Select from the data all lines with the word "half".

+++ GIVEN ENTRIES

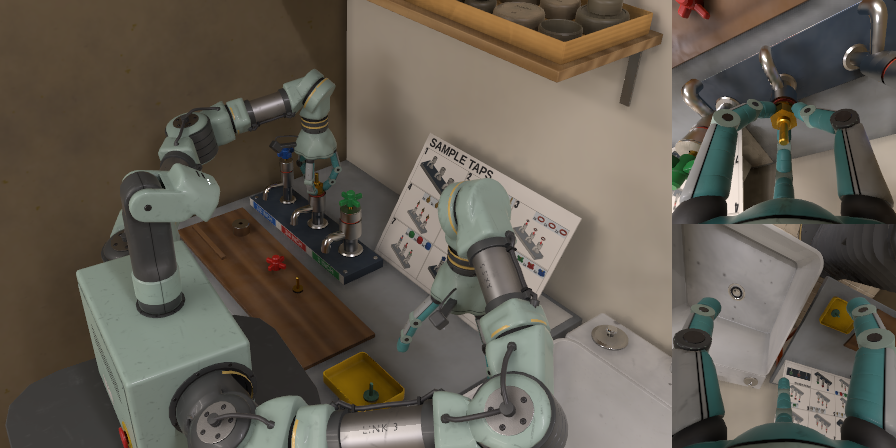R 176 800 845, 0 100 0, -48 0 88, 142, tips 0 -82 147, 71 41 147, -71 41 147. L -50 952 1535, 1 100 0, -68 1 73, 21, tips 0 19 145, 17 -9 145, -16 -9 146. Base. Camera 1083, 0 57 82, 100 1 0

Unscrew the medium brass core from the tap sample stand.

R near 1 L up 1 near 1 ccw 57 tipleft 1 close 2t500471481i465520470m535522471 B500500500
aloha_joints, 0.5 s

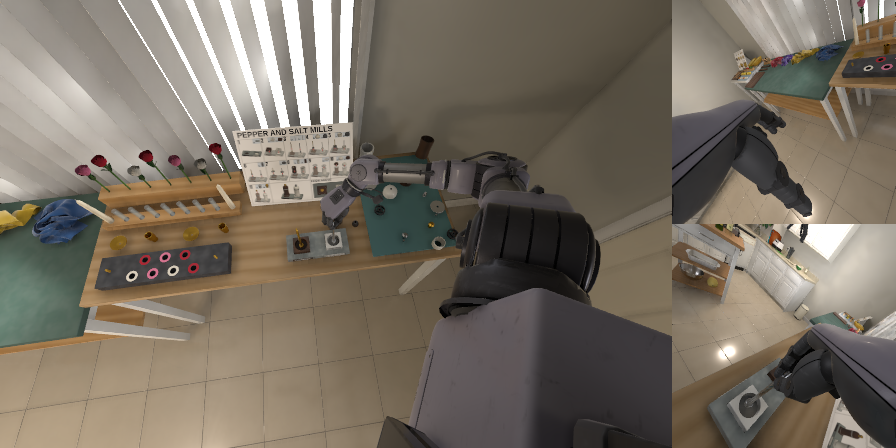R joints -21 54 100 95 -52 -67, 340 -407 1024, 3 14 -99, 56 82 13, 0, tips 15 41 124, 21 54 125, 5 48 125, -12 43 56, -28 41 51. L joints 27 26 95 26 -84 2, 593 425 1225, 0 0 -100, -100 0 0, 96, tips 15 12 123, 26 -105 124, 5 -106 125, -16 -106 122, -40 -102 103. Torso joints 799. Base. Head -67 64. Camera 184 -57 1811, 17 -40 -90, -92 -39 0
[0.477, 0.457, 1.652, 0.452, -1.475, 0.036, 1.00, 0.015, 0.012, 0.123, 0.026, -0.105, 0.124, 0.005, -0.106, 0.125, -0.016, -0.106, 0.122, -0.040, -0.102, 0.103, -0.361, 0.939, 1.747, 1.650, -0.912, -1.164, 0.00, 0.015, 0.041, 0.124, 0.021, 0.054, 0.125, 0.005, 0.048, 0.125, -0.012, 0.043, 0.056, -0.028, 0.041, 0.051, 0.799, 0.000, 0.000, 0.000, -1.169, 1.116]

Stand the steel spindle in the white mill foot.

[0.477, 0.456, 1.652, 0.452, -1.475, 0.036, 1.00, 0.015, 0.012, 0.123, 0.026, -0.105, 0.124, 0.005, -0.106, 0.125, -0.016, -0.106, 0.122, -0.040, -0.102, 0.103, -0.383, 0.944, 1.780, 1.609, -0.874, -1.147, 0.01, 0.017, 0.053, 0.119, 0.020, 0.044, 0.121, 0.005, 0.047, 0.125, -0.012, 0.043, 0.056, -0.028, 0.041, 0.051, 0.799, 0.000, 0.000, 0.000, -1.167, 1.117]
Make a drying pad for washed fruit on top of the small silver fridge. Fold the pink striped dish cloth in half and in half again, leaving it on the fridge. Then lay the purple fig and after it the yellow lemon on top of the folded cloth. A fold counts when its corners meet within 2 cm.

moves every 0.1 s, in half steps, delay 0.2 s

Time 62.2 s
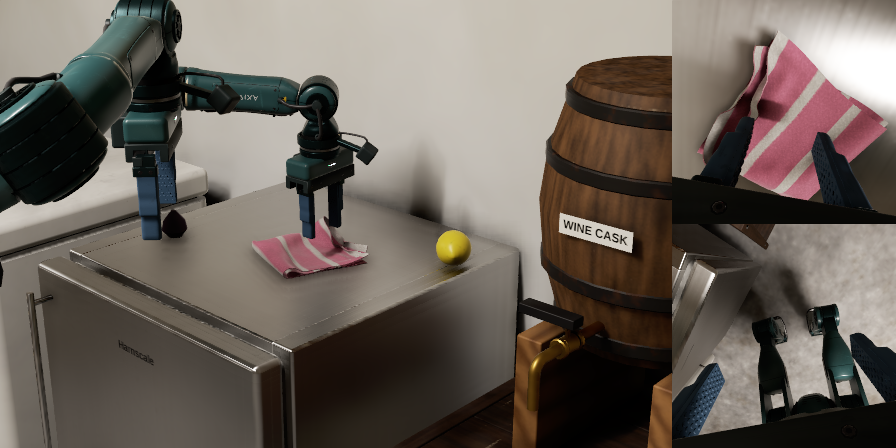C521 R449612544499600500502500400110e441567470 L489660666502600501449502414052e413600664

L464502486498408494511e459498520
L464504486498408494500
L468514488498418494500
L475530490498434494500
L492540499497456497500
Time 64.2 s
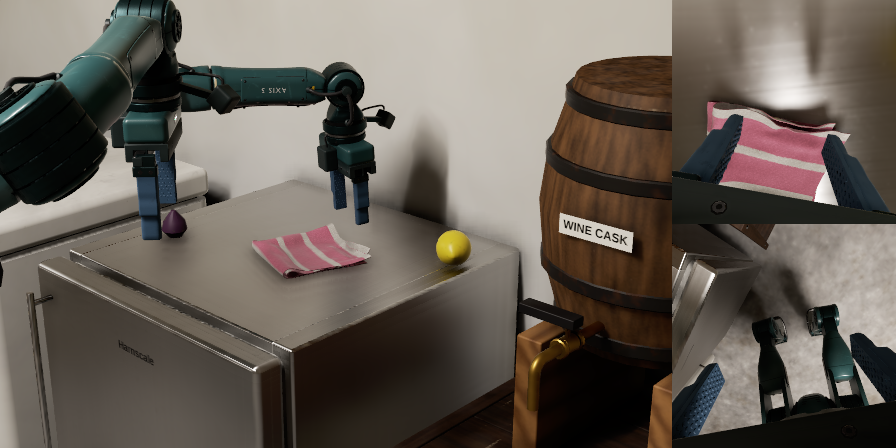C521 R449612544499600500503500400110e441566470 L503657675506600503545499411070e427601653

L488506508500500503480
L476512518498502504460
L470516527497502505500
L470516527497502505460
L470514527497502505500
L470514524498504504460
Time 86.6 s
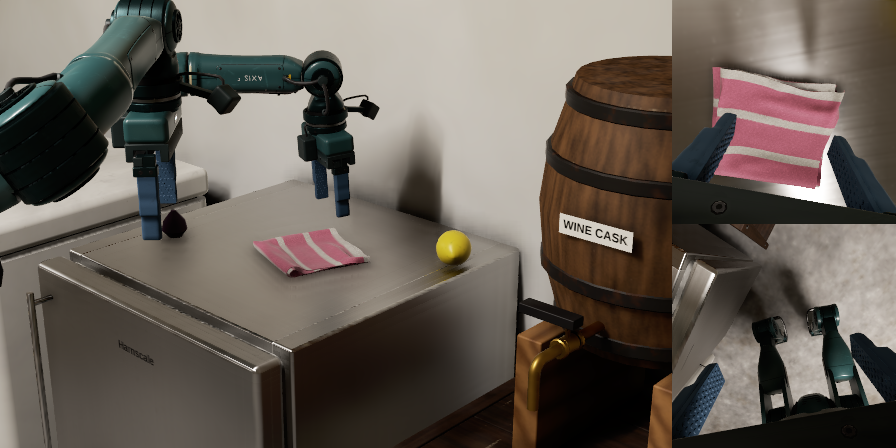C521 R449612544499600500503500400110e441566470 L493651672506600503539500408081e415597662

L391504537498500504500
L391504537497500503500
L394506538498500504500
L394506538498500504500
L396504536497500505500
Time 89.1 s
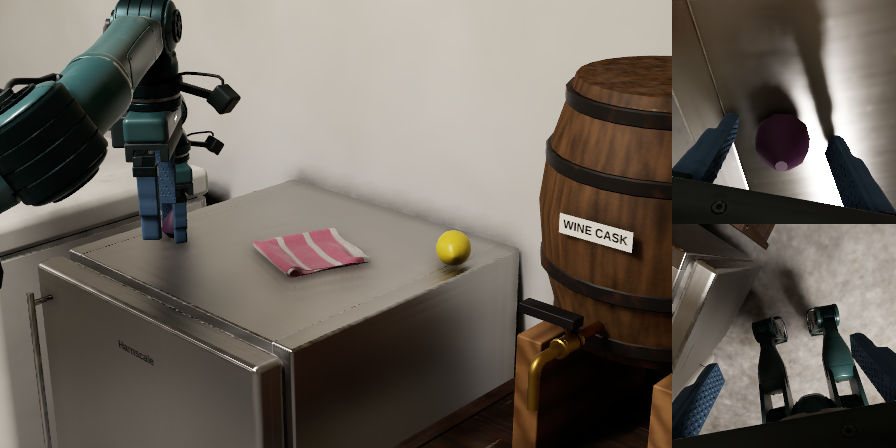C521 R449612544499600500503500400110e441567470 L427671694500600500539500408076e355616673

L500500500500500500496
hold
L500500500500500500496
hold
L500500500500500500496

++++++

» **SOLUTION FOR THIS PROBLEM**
Make a drying pad for washed fruit on top of the small silver fridge. Fold the pink striped dish cloth in half and in half again, leaving it on the fridge. Then lay the purple fig and after it the yellow lemon on top of the folded cloth. A fold counts when its corners meet within 2 cm.
moves every 0.1 s, in half steps, delay 0.2 s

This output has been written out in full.